以下、課題の整理、その中での生活問題、あるべき方向性について論じていく。
−持続可能性のリスク(何が課題か)−
先に述べた4つのトレンドについては再三、繰り返していることであるが、改めてここで再検討をしておきたい。
(1)グローバル経済化
グローバル経済化に伴い、「資本の論理」が日本の経済活動全般に浸透し、資本など、経済資源の配分の効率性が徹底的に追求される。それは古い商慣行を見直すなどのよい面もあるが、従来型の経営と従業員との関係をよりビジネスライクにするなどの側面もある。被雇用者としての生活者にとっては賃金、あるいはそもそもの働く場自体が不安定化するなどの課題に直面する。

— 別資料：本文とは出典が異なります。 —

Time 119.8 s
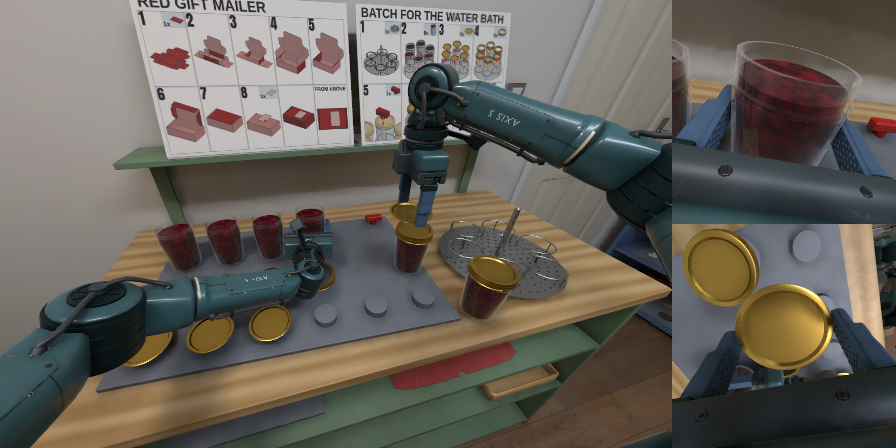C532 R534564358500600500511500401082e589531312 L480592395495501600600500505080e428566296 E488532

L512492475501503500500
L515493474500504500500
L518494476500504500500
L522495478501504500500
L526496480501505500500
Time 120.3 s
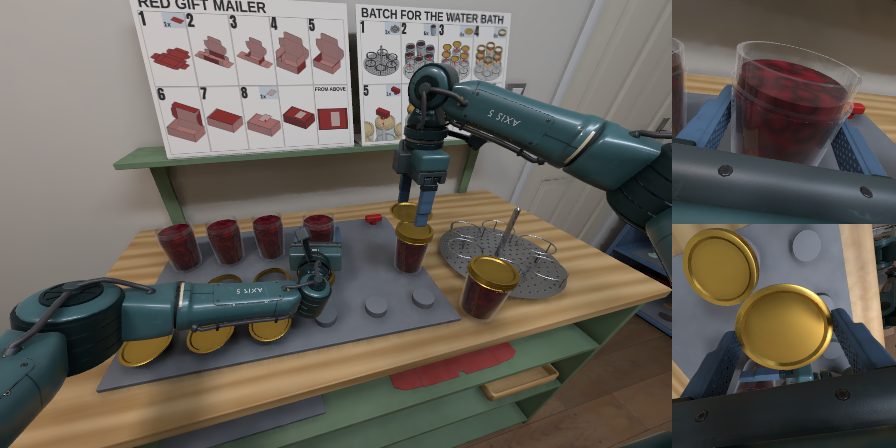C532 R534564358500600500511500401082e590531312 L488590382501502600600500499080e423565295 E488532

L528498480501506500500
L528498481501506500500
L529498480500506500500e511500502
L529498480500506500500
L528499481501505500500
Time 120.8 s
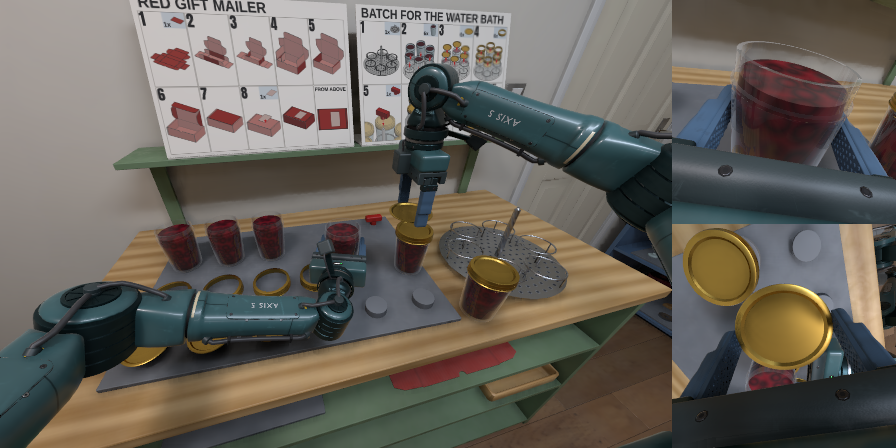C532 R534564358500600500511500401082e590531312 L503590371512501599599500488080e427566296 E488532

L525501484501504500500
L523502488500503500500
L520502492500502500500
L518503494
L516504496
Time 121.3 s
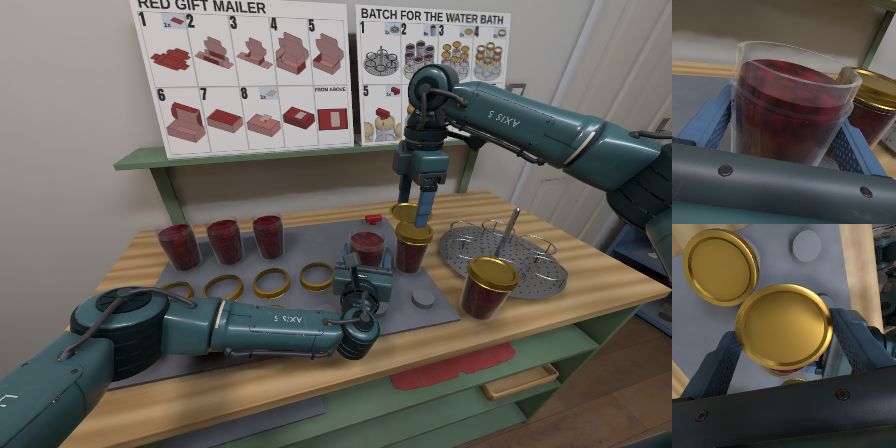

特に従来、長期雇用が主流であった、中堅規模以上の企業労働者(社会での中間層を形成する主体)にとって、新しい職を見つけるという意味での労働市場が日本では十分に発達しておらず、いったん失職すると、以前と同様の雇用条件を期待することは難しい状況に陥る。
さらにグローバル経済化のもう一つの現象として、従来の発展途上国が成長段階に入りつつあるということが指摘できる。特にBRICsはそれぞれの人口規模が大きく、世界経済に与えるインパクトもそれだけ大きい。そしてその後にはVISTA、N−11(両者は一部重なっている)などが控えている。